Seeing the play's superb mounting at Mosaic Theatre, it's clear that The Irish Curse is not an underground fluke. It's a lot richer than its setup, and its characters never fall into their seemingly prescribed stereotypes. They earn your sympathies and warm your heart, while making you laugh harder than any night in recent South Florida theater history.

The setting is a basement meeting room at a Catholic church on a stormy New York night, where a weekly support group for underendowed men takes place. The participants include Rick (Ryan Didato), a young playboy studying sports medicine, who compensates for his shortness by stuffing his crotch with jocks and socks; Stephen (Shane R. Tanner), a gay police officer and self-proclaimed sex addict whose diminutive problem has led to an emotionally detached love life; and Joseph (Ken Clement), a genteel lawyer from Savannah whose wife left him for a matter of size.

These three are the regulars in the small group of tiny-dicked congregants, presided over by Father Kevin Shaunessy (Barry Tarallo), whom we find out has his own reasons for shepherding this group of shattered souls. This week, Father Kevin has brought a guest: Kieran (Todd Allen Durkin), a meek and inquisitive Irishman who arrives at the church with disheveled hair and a sopping raincoat. His first time in the group, Kieran probes the other men about their personal histories, prompting them to open up more than they ever have before about their genetic disability.

The story oscillates between deep psychological pathos and knee-slapping, metaphor-heavy mirth (flaccid members are invariably compared to baby corn, bottle caps, and cocktail wieners). When the conversation degenerates into personal attacks, it's obvious that all the men are deeply flawed and deeply human, and each has his own steel-trapped moral code.

The play's relentless focus on the male sex organ has led it to be inaccurately likened to a testosterone-filled version of The Vagina Monologues, though it's simultaneously about a lot more and a lot less than that feminist manifesto. Curse lacks the power or the desire to shock, confront, and challenge, as Monologues continues to do. But this breezy comedy nonetheless addresses issues far beyond its core subject, such as faith, fidelity, anxiety, compassion, community, the American Dream, and even war in the Middle East. In a blustery rant, Joseph links the Israeli-Palestinian conflict — and all wars, for that matter — to their leaders' cock sizes. A new addendum to the monologue even diagnoses John Boehner, Mitch McConnell, the Tea Party, and other sufferers of what John Avlon calls Obama Derangement Syndrome with envy for the president's presumably potent penis. The rant doesn't have much intellectual heft, but it's a delight to hear.

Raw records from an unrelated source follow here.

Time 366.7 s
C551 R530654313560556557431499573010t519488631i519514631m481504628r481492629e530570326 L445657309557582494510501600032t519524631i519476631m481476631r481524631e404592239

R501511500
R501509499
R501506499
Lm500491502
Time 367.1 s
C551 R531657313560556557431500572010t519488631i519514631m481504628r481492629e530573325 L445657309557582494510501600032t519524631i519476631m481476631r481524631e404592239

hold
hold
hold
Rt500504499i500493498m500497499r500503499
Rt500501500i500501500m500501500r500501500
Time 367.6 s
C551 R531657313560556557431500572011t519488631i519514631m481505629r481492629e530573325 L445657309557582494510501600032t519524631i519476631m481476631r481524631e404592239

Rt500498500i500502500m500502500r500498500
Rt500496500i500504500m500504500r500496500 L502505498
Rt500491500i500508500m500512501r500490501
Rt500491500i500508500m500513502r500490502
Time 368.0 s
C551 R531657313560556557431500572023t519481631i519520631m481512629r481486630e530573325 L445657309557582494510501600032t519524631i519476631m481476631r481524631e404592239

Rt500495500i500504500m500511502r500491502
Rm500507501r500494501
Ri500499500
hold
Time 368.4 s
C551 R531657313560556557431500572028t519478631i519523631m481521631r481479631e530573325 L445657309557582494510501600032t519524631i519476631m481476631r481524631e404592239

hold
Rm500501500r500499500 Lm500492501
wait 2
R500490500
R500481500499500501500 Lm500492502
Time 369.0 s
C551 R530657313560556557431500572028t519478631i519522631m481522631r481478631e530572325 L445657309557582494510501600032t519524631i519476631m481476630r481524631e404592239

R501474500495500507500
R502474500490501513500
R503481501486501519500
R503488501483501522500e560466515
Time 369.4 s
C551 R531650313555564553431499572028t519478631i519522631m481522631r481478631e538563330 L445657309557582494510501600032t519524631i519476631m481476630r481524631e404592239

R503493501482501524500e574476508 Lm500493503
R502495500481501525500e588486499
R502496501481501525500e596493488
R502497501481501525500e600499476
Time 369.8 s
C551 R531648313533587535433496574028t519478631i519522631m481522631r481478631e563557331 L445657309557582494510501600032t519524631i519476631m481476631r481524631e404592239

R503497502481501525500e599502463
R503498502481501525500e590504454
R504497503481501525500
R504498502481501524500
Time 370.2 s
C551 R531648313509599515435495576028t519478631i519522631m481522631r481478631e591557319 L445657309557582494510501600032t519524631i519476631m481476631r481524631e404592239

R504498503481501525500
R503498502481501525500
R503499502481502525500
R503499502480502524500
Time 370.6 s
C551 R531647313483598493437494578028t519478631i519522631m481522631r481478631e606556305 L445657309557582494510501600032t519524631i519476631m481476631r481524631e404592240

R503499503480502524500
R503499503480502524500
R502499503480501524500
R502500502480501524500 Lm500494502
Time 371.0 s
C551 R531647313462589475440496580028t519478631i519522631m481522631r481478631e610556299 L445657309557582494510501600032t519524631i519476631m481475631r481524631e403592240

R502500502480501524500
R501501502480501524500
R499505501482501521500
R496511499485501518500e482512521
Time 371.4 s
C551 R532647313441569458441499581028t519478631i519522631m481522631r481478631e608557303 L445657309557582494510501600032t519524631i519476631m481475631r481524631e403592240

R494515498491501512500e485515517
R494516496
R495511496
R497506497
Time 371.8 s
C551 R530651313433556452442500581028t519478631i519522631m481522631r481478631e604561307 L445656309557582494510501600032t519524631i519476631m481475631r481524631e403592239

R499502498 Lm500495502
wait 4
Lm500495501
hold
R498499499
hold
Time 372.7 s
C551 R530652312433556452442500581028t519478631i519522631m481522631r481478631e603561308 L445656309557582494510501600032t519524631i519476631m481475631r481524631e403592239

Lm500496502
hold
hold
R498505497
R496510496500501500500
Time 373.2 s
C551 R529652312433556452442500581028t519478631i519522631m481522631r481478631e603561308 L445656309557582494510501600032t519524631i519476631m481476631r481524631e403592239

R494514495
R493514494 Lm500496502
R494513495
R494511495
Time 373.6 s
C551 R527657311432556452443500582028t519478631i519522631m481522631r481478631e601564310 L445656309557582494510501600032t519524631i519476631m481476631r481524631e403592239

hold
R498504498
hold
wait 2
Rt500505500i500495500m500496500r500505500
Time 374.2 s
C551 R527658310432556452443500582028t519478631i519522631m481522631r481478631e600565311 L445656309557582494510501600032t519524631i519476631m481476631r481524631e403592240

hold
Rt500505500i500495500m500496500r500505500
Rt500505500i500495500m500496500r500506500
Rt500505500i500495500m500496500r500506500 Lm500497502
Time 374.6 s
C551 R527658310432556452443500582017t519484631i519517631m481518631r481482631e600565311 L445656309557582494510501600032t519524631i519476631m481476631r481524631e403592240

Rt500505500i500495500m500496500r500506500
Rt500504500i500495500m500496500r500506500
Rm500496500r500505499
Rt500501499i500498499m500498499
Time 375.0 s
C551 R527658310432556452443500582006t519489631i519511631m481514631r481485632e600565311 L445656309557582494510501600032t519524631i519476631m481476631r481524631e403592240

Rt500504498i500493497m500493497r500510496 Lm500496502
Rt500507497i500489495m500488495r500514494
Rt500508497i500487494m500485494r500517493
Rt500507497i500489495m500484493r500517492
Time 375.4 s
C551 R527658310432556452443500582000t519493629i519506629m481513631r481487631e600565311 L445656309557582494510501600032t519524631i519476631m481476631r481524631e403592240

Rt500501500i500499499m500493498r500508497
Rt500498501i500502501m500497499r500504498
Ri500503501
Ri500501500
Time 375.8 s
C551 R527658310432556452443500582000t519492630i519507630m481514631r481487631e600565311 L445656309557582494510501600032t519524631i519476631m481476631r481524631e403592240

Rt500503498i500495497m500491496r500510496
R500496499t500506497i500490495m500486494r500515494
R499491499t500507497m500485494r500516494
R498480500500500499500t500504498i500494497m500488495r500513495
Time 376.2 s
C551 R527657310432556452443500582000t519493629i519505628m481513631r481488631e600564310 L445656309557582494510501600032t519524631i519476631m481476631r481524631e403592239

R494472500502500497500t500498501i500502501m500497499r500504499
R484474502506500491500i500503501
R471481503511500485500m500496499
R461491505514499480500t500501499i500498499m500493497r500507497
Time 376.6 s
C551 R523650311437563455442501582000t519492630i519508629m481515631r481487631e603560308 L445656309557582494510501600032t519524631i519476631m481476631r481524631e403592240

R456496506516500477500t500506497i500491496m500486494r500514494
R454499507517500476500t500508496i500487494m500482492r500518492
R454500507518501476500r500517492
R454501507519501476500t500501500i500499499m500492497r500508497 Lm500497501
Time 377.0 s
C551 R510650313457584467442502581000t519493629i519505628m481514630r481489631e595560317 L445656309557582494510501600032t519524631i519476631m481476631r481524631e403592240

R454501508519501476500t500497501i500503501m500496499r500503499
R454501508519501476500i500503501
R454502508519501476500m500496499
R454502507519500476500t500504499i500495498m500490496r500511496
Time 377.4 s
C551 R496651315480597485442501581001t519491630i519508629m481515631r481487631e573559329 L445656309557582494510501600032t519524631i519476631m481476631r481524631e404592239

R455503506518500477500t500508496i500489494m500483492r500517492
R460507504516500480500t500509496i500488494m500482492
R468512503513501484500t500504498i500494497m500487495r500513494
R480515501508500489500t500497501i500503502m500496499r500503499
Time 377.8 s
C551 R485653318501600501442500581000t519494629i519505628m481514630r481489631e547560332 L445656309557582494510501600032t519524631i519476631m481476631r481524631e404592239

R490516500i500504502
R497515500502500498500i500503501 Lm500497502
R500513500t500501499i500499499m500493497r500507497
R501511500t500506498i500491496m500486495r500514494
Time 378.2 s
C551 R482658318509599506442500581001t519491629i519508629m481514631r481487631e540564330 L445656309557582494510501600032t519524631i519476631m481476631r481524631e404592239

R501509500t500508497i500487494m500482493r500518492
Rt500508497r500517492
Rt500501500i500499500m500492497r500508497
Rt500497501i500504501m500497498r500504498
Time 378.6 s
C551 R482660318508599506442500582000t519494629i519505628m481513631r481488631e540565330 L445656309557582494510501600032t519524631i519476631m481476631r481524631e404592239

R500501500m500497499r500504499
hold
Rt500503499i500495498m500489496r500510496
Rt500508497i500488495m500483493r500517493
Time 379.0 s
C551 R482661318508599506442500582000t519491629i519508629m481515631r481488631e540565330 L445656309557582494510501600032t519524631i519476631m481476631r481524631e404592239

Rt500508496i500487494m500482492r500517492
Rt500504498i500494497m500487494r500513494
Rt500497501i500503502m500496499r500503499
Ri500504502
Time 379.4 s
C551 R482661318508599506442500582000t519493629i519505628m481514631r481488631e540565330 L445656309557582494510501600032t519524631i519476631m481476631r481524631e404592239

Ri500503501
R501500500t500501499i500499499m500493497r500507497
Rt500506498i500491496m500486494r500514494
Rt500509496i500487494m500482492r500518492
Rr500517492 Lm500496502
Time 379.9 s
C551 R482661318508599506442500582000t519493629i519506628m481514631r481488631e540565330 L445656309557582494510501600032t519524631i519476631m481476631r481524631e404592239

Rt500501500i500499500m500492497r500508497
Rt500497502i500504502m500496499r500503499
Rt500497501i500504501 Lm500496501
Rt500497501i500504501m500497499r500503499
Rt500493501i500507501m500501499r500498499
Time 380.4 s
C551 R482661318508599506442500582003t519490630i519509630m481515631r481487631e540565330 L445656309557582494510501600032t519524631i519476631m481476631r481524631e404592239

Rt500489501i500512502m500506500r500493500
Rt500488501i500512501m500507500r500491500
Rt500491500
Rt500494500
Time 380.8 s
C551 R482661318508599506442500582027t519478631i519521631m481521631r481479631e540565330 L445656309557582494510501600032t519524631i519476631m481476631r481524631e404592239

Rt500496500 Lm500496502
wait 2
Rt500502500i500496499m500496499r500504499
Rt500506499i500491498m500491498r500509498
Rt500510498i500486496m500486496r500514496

Under guest director Avi Hoffman's sure hand, artistic director Richard Jay Simon couldn't have corralled a better ensemble. Ken Clement has a blast as Joseph. Barry Tarallo brings a poignant grace to Father Kevin, whose personal story is the play's most tragic. And Durkin is his usual stunning self — his character's breakdown is flawlessly performed, and his Irish accent is on point throughout.

This, of all shows, requires a cast this committed. It takes actors so comfortable with their nether regions that they are willing to inhabit these desperate, short-changed men with complete conviction. There's a certain bravery in accepting these parts, and Mosaic's quintet more than passes the test. Though I'm sure each and every one of them will be the first to report that, you know... it's only a play.